Désormais, notre industrie intègre des robots qui sont entièrement programmables : ils sont créés pour être capable de s’adapter à l’environnement dans lequel ils seront exploités et peuvent ainsi être utilisés dans différentes expertises métier. Un même robot peut, en effet, être positionné dans différentes usines pour réaliser des tâches très différentes l’une de l’autre.
Il est également possible de les faire évoluer dans le temps en modifiant leurs tâches actuelles et même en leur en créant de nouvelles. Bien évidemment, cela nécessite un personnel qualifié pour y arriver. S’ajoute à cela que les robots sont maintenant collaboratifs, aussi bien entre eux (ils ont par exemple la capacité d’échanger des informations entre eux sur le produit qu’ils conçoivent) mais aussi avec l’Homme. On parle alors de cobot : robots dédiés à la manipulation d’objets en collaboration avec un opérateur humain, et qui dépendent de l’intention, du geste ou du comportement de l’utilisateur. Le robot a alors pour but d’assister en direct le geste de l’opérateur en démultipliant ses capacités en termes d’efforts pour manipuler en sécurité des pièces chaudes, lourdes ou encombrantes, ou au contraire trop petites pour être saisies naturellement avec la précision nécessaire, tout en s’adaptant aux caractéristiques de l’utilisateur et en le sécurisant.
Cette capacité d’adaptation de ces nouvelles machines dans notre industrie permet donc, sans avoir la nécessité de changer de machine ou d’opérateur, de modifier sa production en reprogrammant les robots pour changer plus ou moins fortement leurs « gestes » métiers et adresser d’autres buts. On peut même leur attribuer des nouveaux opérateurs, expert dans leur domaine mais peu familiarisé avec une machine, sans prendre le moins risque.

 

La digitalisation de nos usines
Autre phénomène qui aide les usines à être plus agiles, c’est la généralisation de l’informatique. Elle fait maintenant partie intégrante de leurs process métier, de la création d’un produit à sa production.

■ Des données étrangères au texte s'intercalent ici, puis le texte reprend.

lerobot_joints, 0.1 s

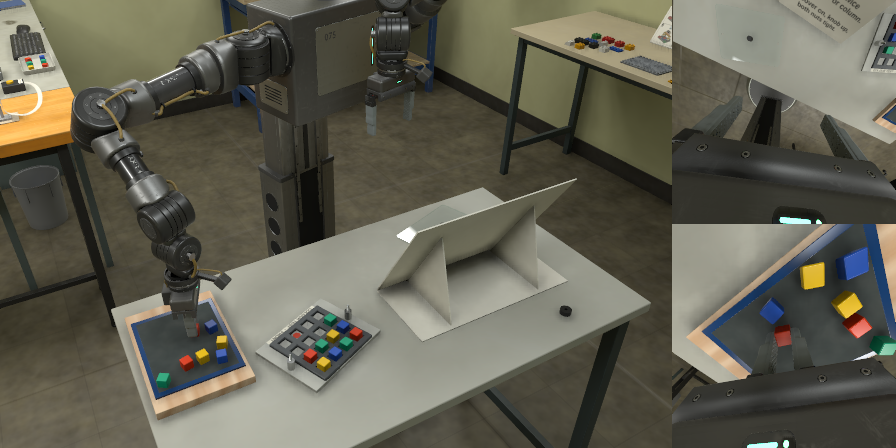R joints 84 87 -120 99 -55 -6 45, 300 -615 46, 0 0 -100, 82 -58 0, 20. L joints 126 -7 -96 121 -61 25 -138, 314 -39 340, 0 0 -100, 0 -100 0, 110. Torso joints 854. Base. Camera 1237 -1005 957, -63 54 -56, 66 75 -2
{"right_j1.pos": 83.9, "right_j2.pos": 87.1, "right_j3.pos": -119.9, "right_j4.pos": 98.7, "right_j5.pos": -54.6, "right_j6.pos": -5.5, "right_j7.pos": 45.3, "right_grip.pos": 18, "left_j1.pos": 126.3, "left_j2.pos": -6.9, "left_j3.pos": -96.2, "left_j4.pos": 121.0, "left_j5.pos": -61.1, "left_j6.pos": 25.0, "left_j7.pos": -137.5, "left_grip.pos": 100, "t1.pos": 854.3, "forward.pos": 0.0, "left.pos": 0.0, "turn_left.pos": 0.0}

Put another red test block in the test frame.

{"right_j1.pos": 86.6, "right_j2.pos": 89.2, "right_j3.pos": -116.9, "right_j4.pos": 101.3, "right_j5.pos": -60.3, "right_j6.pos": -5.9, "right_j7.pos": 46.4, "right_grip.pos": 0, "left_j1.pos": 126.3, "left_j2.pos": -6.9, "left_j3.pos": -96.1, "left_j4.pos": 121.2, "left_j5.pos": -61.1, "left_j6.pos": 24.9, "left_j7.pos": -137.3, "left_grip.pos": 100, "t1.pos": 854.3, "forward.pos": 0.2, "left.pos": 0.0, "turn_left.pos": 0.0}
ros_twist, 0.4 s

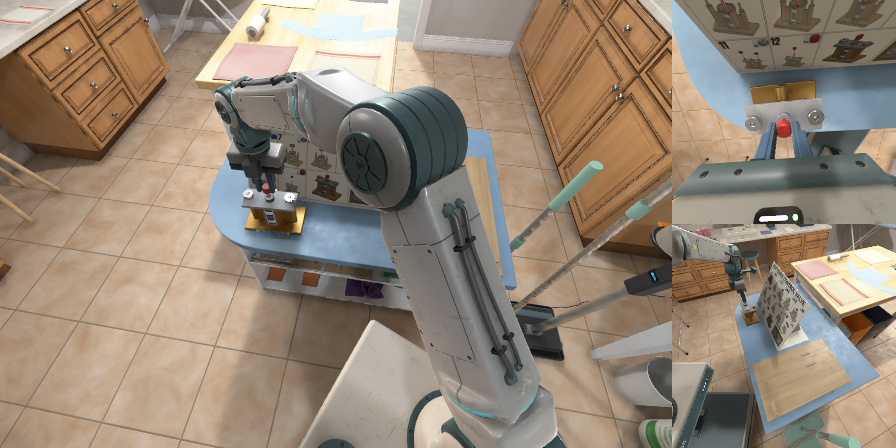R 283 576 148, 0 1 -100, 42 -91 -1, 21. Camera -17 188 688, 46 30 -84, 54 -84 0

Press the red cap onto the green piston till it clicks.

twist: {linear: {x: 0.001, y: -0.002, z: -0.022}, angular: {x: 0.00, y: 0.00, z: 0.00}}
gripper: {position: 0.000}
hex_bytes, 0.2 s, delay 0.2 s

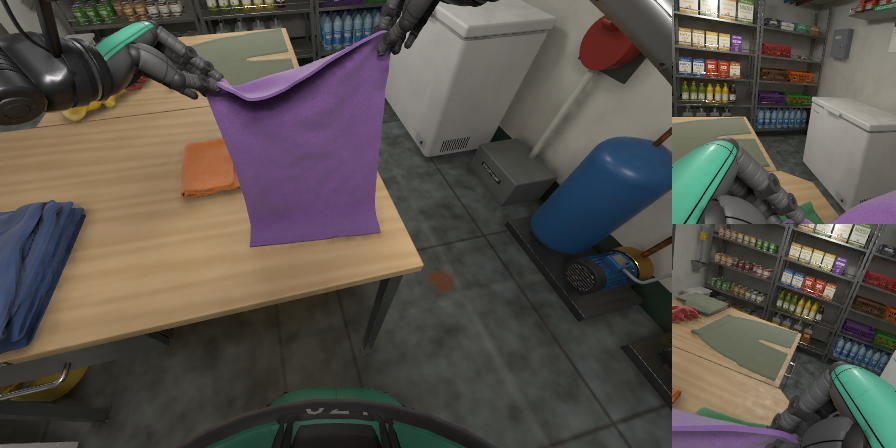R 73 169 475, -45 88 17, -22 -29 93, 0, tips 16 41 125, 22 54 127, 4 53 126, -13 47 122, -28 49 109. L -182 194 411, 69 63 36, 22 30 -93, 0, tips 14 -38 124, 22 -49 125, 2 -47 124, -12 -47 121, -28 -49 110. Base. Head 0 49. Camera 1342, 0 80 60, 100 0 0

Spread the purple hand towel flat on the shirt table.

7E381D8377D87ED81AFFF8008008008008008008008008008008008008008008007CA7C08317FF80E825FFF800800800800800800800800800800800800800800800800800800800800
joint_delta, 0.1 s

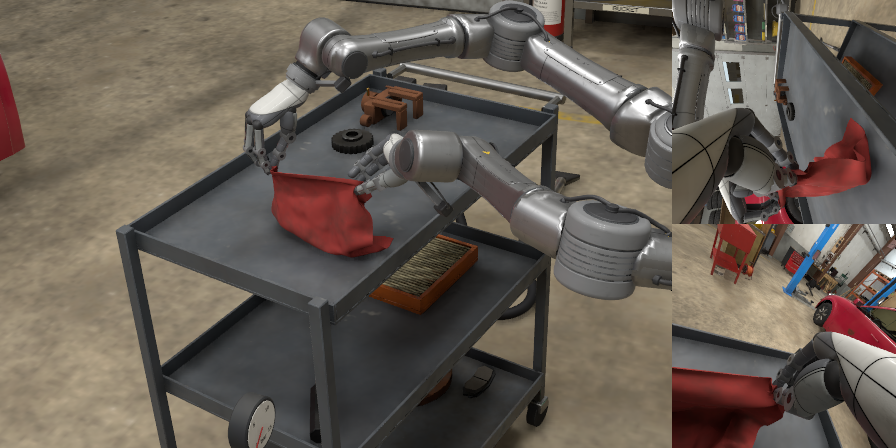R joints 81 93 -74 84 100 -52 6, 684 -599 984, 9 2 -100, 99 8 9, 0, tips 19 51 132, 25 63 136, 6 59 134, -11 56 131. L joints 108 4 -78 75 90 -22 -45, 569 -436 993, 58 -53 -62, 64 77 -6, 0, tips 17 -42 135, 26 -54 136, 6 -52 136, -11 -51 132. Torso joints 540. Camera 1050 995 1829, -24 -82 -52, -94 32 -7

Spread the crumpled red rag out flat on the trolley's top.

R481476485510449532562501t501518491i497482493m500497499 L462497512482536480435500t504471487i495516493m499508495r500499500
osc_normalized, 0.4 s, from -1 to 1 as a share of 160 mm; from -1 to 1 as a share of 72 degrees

Elle permet de connecter la majeure partie des ateliers d’une usine, que cela soit un simple écran de contrôle, un outil ou un robot, pour ainsi de pouvoir centraliser l’ensemble du process et des fonctions attribuées à chaque élément de l’organisation.
Cela donne donc la possibilité de concentrer une multitude d’informations et y accéder très facilement et rapidement : connaitre le cadencement, identifier les postes à l’arrêt, connaitre les stocks, vérifier le bon fonctionnement d’une machine, etc. Si cela permet de mieux suivre ce qui se passe à l’intérieur de l’usine, avoir une vue précise de chacun des postes qui la constituent, cela permet aussi d’envoyer des informations spécialisées au bon moment et à la bonne machine ou poste afin de modifier le produit en cours de création dans le but de le personnaliser (par exemple, changer sa forme, sa couleur, etc.) avec le grand avantage de ne pas impacter le reste de la chaine de production.
Cette centralisation permet alors de modifier en un seul endroit l’organisation d’une usine pour adapter son process et actions prises sur chaque atelier pour répondre au besoin des produits qu’elle confectionne. Il n’est en effet pas nécessaire de se déplacer sur chacune des machines pour les reprogrammer une à une, chose qui peut prendre plusieurs jours et donc impacter fortement la production. Tous les changements nécessaires peuvent être fait en central, en poussant à distance et au même instant l’ensemble des informations et des programmations sur les machines. De plus, lorsque l’usine est dotée d’outils de simulation, il est alors possible de tester les conséquences des adaptations programmées en amont pour s’assurer du bon fonctionnement théorique dans son ensemble de l’usine et donc de limiter les risques avant de lancer la production.

 

L’avènement de l’IoT
Une dernière évolution qui semble jouer un rôle important est l’avènement de l’IoT. En effet, la prolifération de capteurs capables de remonter un grand nombre d’informations permet de mieux appréhender et réagir en fonction des situations.
C’est aussi la mise à disposition d’outils supplémentaires, connectés avec les machines ou avec le système d’information, qui permettent de mieux accompagner le personnel dans ses tâches au quotidien, grâce aux informations que ces équipements montrent, affichent ou sonorisent.
Ces équipements connectés qui complètent l’organisation de nos usines, permettent ainsi de plus rapidement s’adapter dans le cas d’un changement de production : ils permettent de guider l’opérateur dans les nouveaux gestes qu’il a à faire. Il peut par exemple être guidé par de la lumière pour savoir ou positionner une nouvelle pièce ou avoir un retour sonore lorsqu’il positionne un produit dans le mauvais bac.

 

C’est grâce à ces avancées que notre industrie a su s’adapter en très peu de temps et en cette période de crise pour répondre à des besoins sanitaire et humanitaire. Ainsi nous avons pu lire que PSA a mobilisé ses équipes, une cinquantaine de volontaires, pour assembler un peu moins de 10000 aspirateurs pour le compte de Air Liquide Medical System, dans son usine de Poissy (Yvelines). Tout cela se faisant dans le cadre d’un consortium exceptionnel.
Il y a aussi le groupe français Kering, numéro 2 mondial du luxe, qui fin mars a annoncé que ses usines françaises Saint Laurent et Balenciaga produiraient des masques à destination du personnel soignant.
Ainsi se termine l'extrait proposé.